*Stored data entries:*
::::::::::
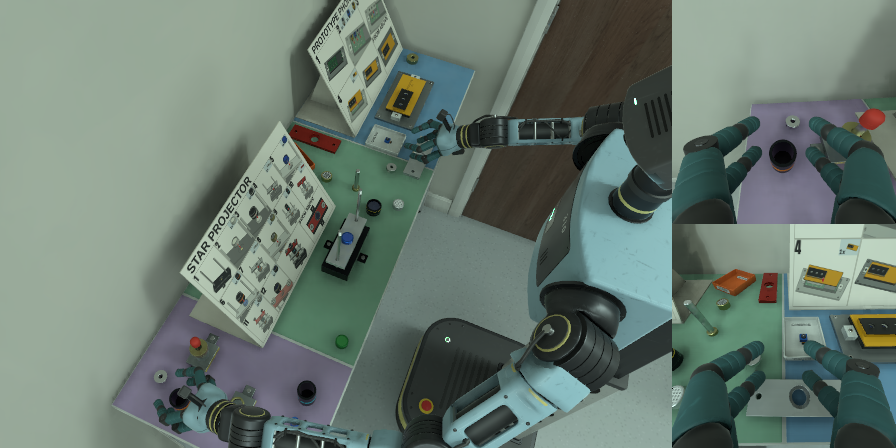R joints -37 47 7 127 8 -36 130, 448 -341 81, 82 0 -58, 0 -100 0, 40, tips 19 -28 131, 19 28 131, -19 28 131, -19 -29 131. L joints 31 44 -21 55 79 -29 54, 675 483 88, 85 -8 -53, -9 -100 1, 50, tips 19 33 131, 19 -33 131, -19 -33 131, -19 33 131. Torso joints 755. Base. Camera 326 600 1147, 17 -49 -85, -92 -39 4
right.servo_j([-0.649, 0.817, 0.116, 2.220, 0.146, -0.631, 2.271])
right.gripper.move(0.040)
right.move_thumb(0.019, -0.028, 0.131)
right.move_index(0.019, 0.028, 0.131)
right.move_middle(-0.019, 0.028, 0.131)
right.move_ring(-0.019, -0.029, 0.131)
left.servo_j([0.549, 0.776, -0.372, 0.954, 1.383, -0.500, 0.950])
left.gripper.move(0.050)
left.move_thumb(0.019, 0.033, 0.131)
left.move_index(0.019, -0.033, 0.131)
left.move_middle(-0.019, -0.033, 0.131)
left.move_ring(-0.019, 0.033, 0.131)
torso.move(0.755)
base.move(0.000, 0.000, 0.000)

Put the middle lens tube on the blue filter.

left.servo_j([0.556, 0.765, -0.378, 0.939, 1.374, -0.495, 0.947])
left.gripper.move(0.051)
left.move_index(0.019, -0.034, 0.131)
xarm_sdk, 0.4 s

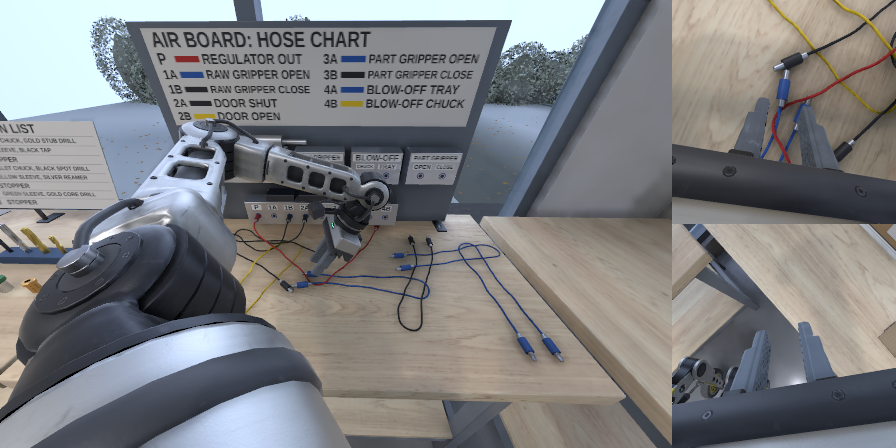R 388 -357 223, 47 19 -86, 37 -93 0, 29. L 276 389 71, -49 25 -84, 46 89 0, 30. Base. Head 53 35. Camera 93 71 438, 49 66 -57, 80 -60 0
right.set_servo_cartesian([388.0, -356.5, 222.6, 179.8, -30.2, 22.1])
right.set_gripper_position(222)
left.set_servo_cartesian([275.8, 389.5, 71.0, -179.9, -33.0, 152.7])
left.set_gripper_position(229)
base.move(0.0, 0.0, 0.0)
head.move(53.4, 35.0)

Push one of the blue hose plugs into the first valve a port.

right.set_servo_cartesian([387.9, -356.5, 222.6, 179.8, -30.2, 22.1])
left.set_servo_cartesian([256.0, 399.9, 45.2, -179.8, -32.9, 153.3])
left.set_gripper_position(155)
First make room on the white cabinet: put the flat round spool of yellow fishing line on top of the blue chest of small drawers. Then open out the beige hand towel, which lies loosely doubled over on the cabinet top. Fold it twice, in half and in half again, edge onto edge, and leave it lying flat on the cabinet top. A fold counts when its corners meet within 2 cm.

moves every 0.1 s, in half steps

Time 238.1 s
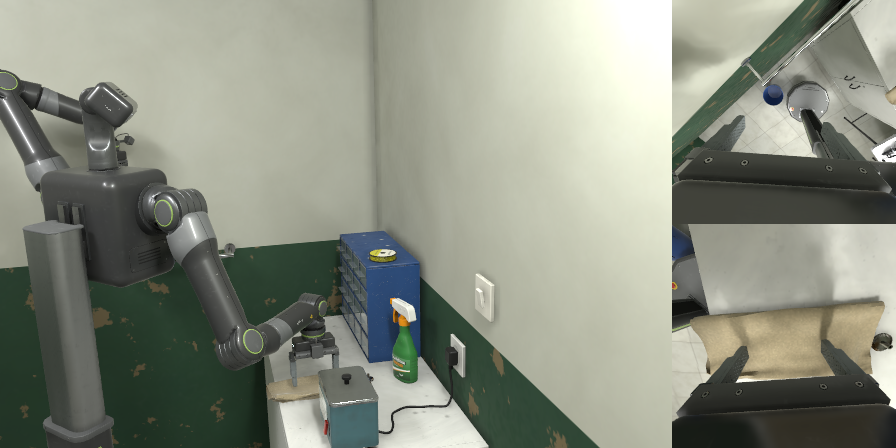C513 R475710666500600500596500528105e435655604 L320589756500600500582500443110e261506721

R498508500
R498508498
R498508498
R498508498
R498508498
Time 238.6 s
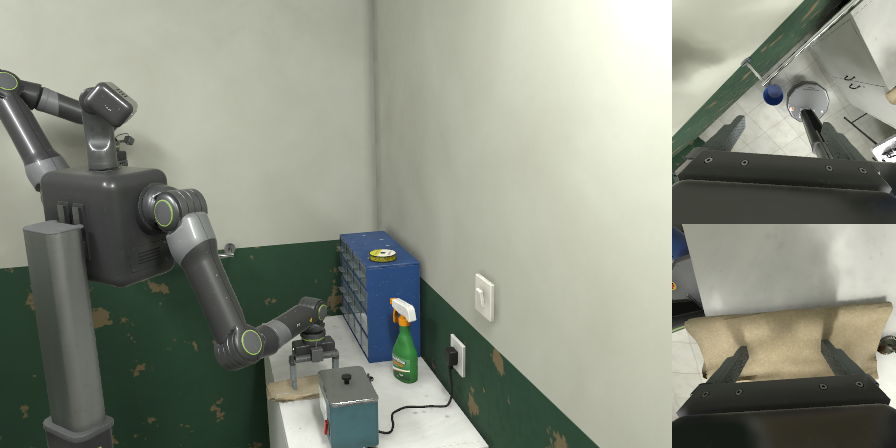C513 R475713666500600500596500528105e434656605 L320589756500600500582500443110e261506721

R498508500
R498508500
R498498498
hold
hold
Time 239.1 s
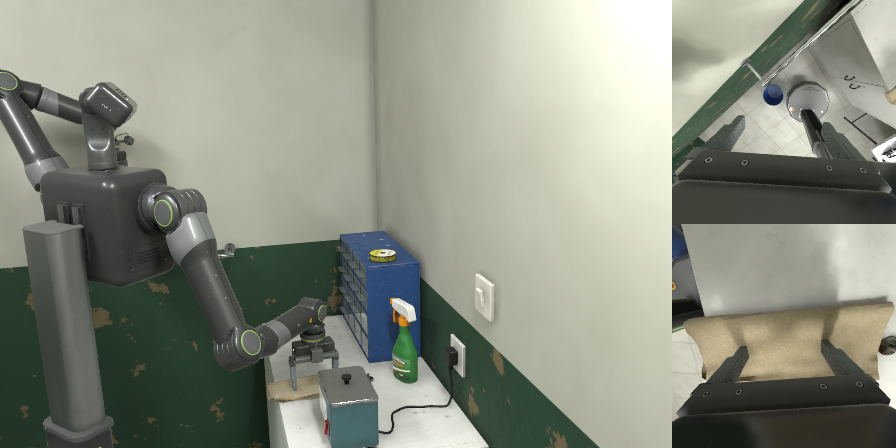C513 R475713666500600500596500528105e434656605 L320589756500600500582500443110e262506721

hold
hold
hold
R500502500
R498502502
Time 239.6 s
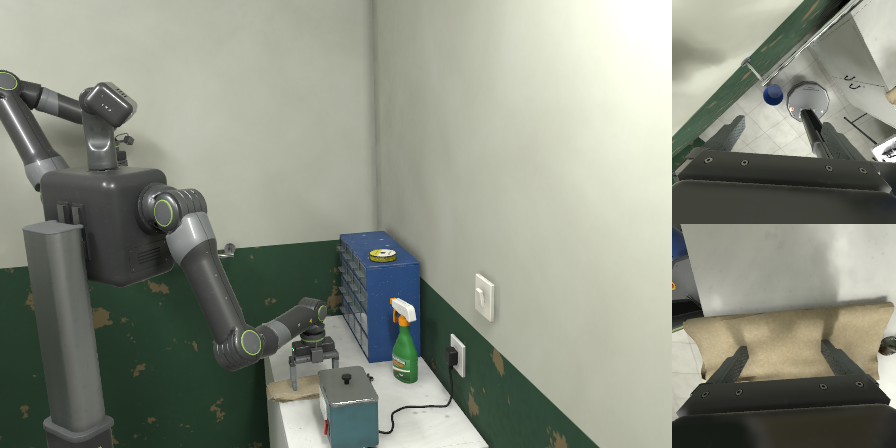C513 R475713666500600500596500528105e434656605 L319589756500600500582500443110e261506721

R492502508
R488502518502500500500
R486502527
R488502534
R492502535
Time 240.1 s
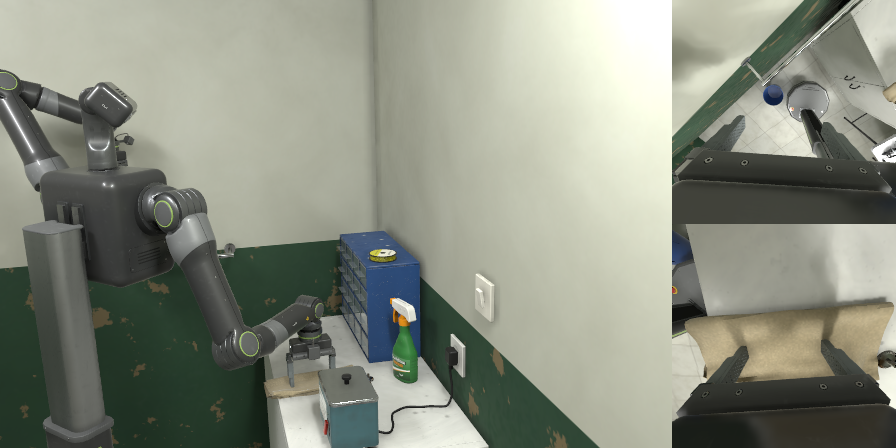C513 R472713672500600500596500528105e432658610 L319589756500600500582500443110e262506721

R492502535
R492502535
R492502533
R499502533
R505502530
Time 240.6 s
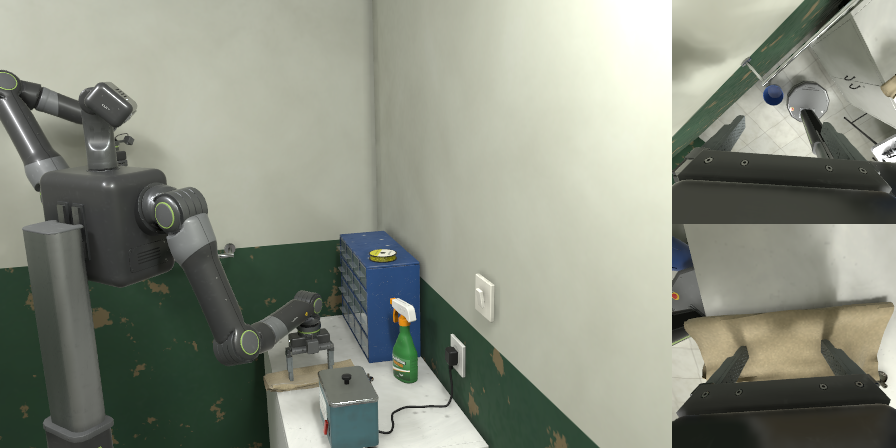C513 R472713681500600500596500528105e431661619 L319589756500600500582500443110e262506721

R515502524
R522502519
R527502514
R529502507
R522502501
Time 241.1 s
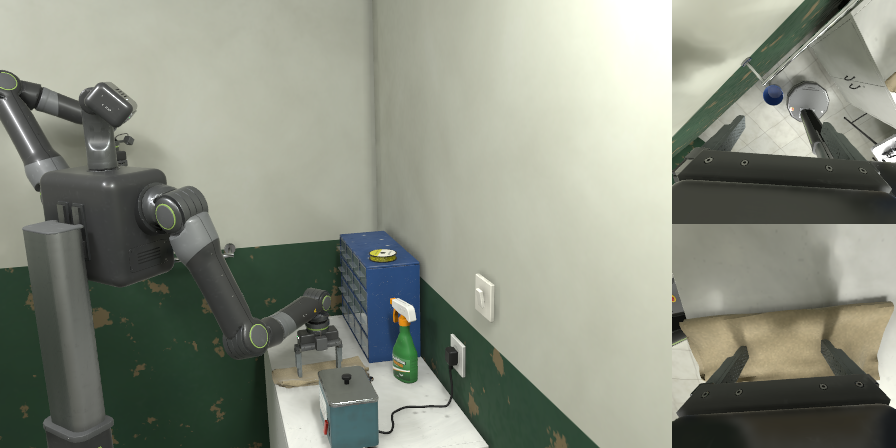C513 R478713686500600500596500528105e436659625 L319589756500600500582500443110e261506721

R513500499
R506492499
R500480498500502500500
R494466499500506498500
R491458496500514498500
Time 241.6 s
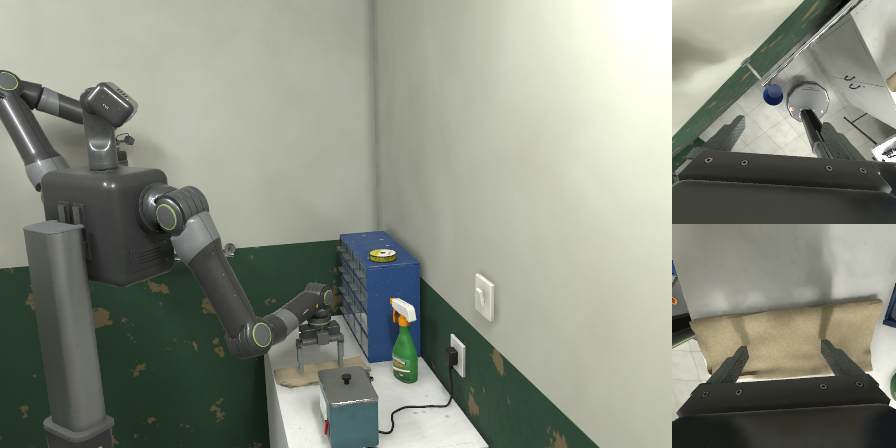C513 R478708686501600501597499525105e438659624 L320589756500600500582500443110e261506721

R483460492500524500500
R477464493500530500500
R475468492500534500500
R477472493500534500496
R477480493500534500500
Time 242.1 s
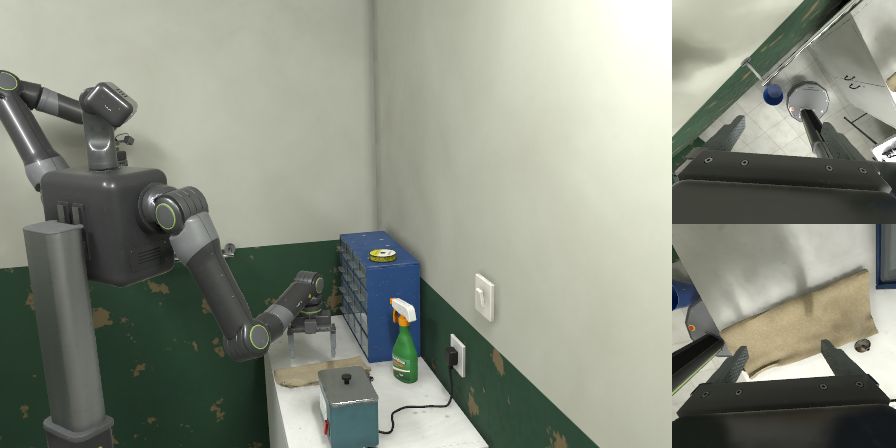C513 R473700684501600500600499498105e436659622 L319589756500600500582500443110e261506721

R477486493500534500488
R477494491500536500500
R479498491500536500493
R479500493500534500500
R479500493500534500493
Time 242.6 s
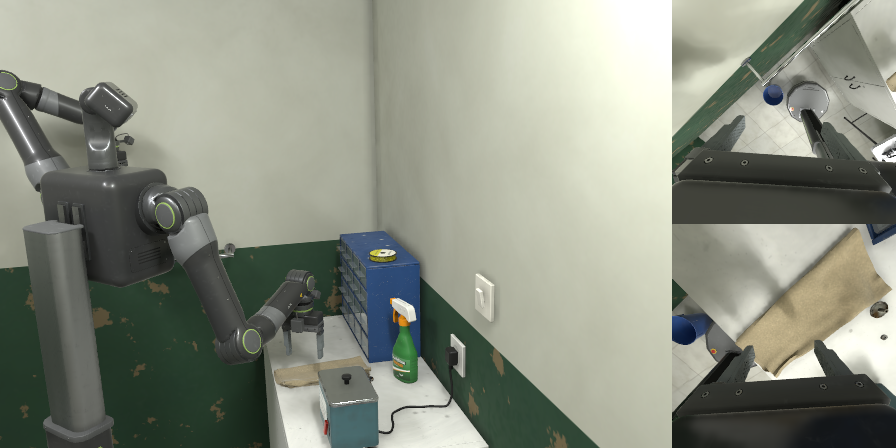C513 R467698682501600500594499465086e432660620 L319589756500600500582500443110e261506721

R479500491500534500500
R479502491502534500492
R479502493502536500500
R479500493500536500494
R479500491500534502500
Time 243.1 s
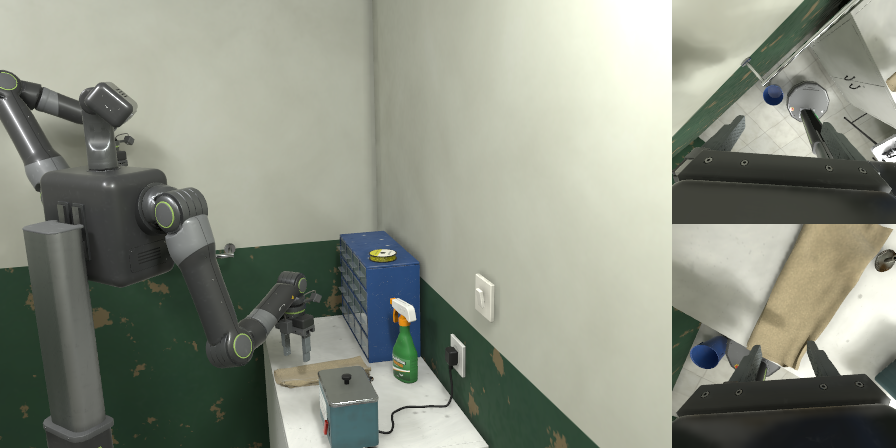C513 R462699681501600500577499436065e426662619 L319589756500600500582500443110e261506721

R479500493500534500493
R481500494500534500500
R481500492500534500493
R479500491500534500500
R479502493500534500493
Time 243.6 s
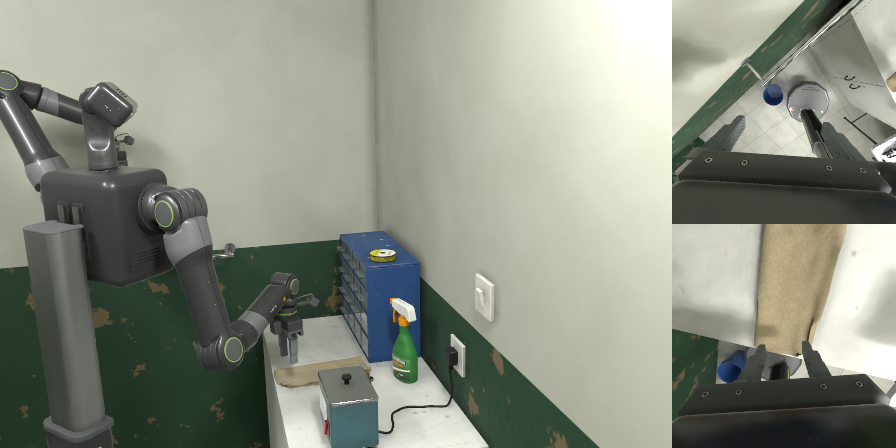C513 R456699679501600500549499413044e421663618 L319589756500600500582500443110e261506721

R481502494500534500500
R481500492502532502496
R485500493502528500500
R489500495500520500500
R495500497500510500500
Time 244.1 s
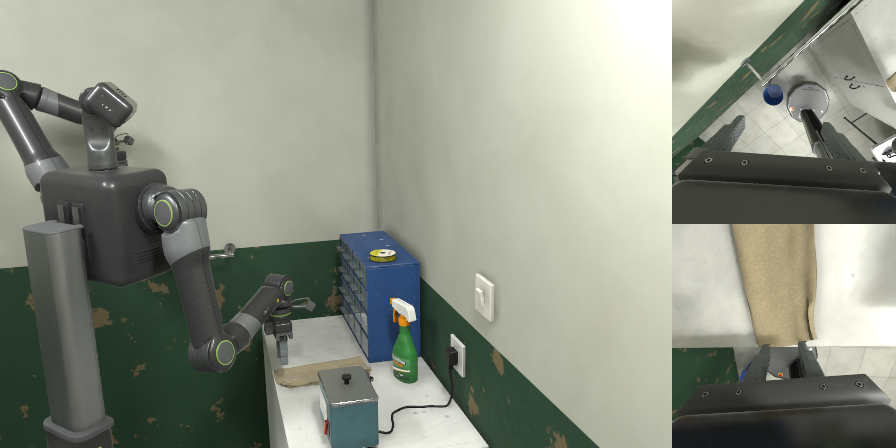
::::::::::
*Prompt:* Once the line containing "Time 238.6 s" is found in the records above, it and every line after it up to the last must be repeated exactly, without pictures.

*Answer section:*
Time 238.6 s
C513 R475713666500600500596500528105e434656605 L320589756500600500582500443110e261506721

R498508500
R498508500
R498498498
hold
hold
Time 239.1 s
C513 R475713666500600500596500528105e434656605 L320589756500600500582500443110e262506721

hold
hold
hold
R500502500
R498502502
Time 239.6 s
C513 R475713666500600500596500528105e434656605 L319589756500600500582500443110e261506721

R492502508
R488502518502500500500
R486502527
R488502534
R492502535
Time 240.1 s
C513 R472713672500600500596500528105e432658610 L319589756500600500582500443110e262506721

R492502535
R492502535
R492502533
R499502533
R505502530
Time 240.6 s
C513 R472713681500600500596500528105e431661619 L319589756500600500582500443110e262506721

R515502524
R522502519
R527502514
R529502507
R522502501
Time 241.1 s
C513 R478713686500600500596500528105e436659625 L319589756500600500582500443110e261506721

R513500499
R506492499
R500480498500502500500
R494466499500506498500
R491458496500514498500
Time 241.6 s
C513 R478708686501600501597499525105e438659624 L320589756500600500582500443110e261506721

R483460492500524500500
R477464493500530500500
R475468492500534500500
R477472493500534500496
R477480493500534500500
Time 242.1 s
C513 R473700684501600500600499498105e436659622 L319589756500600500582500443110e261506721

R477486493500534500488
R477494491500536500500
R479498491500536500493
R479500493500534500500
R479500493500534500493
Time 242.6 s
C513 R467698682501600500594499465086e432660620 L319589756500600500582500443110e261506721

R479500491500534500500
R479502491502534500492
R479502493502536500500
R479500493500536500494
R479500491500534502500
Time 243.1 s
C513 R462699681501600500577499436065e426662619 L319589756500600500582500443110e261506721

R479500493500534500493
R481500494500534500500
R481500492500534500493
R479500491500534500500
R479502493500534500493
Time 243.6 s
C513 R456699679501600500549499413044e421663618 L319589756500600500582500443110e261506721

R481502494500534500500
R481500492502532502496
R485500493502528500500
R489500495500520500500
R495500497500510500500
Time 244.1 s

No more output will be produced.